Towards sustainable mining and economic recovery

Paco A. Pangalangan, Executive Director, Stratbase ADR Institute

The COVID-19 pandemic has had devastating effects on the economy. A recent Social Weather Stations (SWS) survey showed that unemployment reached a record-high of 45.5% in July of this year. The SWS also found that 2 in 5 Filipinos believe that the country’s economy will only become worse over the next year.

The figures that the Department of Finance (DOF) presented to the House of Representatives during the 2021 budget briefings the other week support this gloomy outlook. During the briefing, DOF Secretary Carlos Dominguez said that in the first seven months of this year, the government had suffered a total revenue fall of 6.8% compared to the same period in 2019. And that, even with “emerging” tax revenues projected at P2.5 trillion, the government will be ending the year with a budget deficit of about P1.8 trillion.

Dominguez said that they would be bridging the budget gap with additional borrowing. But he also emphasized some legislative priorities that would support the country’s recovery.

The list of bills included existing legislative priorities, like the Corporate Recovery and Tax Incentives for Enterprises Act (CREATE) bill and Financial Institutions Strategic Transfer (FIST). Most notable in the list of tax reform priorities is the new Mining Tax Regime.

The Mining Tax Regime bill, which seeks to increase the economic benefits the government generates from the mining industry, was approved by the House Committee on Natural Resources earlier this year but has yet to be scheduled for plenary debates. The passage of the measure is eyed as the first step to the lifting of the moratorium on new mining projects that has been in effect since 2012.

By pushing for the creation of a new Mining Tax Regime, government is looking to tap into the mining industry and the country’s massive mineral resources to attract investment, create jobs, and generate much-needed revenue to support its pandemic response program and the country’s post-pandemic economic recovery.

Already faced with falling revenues, a significant component of the government’s pandemic response plan is a social amelioration program that provides cash-aid to 18 million low-income households affected by the pandemic and the lockdowns. This cash-aid takes up a bulk of the emergency funds allocated to the government through the P275 billion Bayanihan to Heal as One Act and the upcoming P160 billion Bayanihan 2 law.

According to MGB Director Wilfredo Moncano, the Philippines is one of the most highly mineralized countries in the world, having mineral resources estimated at P68 trillion. Also, it is estimated that the operations of just three of the pending “big-ticket” mining projects could help the sector bring in additional government revenues of P13 billion each year and bring the industry’s contribution to the economy to about 1.4% of the country’s GDP.

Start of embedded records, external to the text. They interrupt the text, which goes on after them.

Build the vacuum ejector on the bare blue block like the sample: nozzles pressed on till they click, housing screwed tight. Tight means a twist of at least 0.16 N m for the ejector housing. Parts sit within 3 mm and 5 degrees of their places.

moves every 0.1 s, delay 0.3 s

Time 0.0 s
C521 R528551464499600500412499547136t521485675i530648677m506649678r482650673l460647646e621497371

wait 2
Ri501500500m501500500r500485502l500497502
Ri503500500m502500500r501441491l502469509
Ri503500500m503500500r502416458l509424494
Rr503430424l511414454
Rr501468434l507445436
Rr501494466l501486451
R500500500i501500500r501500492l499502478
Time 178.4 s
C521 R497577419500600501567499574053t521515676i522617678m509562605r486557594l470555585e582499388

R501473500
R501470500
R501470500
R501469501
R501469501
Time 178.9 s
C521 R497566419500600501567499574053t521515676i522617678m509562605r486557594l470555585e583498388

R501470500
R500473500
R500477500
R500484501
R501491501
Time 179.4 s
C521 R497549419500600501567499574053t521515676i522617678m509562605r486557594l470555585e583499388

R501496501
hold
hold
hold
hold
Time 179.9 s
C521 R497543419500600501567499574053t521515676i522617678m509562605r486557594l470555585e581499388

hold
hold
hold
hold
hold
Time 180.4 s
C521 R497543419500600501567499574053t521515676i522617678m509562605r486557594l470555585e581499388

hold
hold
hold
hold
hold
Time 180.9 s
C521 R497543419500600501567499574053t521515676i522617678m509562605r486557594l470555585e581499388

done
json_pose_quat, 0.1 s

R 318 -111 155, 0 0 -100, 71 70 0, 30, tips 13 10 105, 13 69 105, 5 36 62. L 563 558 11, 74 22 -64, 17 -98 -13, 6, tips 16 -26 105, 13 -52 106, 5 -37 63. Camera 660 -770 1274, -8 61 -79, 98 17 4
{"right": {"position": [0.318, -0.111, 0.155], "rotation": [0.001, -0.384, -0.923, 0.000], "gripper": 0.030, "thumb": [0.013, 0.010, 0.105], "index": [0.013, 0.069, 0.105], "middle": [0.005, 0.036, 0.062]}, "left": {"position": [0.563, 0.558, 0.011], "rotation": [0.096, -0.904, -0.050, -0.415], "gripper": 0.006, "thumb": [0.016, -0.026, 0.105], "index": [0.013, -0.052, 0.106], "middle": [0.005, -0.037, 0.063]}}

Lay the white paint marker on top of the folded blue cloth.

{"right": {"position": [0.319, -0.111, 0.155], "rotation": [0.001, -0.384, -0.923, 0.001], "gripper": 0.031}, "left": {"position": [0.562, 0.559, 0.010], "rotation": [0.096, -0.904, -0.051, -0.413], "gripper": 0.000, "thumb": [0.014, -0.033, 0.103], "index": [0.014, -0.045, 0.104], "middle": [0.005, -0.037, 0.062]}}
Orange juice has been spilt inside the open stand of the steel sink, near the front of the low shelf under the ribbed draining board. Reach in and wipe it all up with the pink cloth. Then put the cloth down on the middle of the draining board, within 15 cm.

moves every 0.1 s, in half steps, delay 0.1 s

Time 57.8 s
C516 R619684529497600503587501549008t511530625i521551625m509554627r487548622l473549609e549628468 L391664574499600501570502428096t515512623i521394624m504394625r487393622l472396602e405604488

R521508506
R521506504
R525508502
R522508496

If the Philippines does decide to tap the mining sector for its economic recovery, it would not be the first. For example, in Australia, the industry already accounts for nearly 6% of its GDP and hopes to further take advantage of the higher commodity prices to attract investment and exploration activities to boost revenues and bolster its economy again.

The choice to revive the mining sector to aid our economic recovery, however, should not mean that the environmental, social, and legal concerns surrounding mining should be forgotten. The sector’s tremendous economic opportunity must come hand in hand with a commitment to sustainable development — to meet the needs of the present without compromising the ability of future generations to meet their own.

The passage of the Mining Tax Regime law may address the economic concerns; the government should also ensure the industry demonstrate a responsible approach to social, economic, and environmental performance that is aligned with the evolving priorities of its communities of interest.

Canada’s Towards Sustainable Mining (TSM) initiative, for example, sets a strict standard for mining operators to follow. This initiative seeks to minimize the impact of the operation on the environment, protect biodiversity, support and benefiting local communities, uphold health and safety standards, push for innovative technologies, while also defending human rights and respecting local cultures and values.

The Philippine mining industry has the potential to serve as a steady pillar for the country’s economic recovery. But for this to happen, Congress must pass the Mining Regime Tax bill to create an economically viable environment for investors and generate much-needed revenue for the Philippine government. Just as important, however, is that the entire sector, both large and small scale, live up to global environmental and social standards, such as those set out by the TSM initiative.

Gary Lawrence, a key thinker on sustainable development, said that “sustainability is a political choice, not a technical one. It’s not a question of whether we can be sustainable, but whether we choose to be.” Let us ensure that the choices we make for our economy today also uphold the principles of sustainable development and environmental stewardship.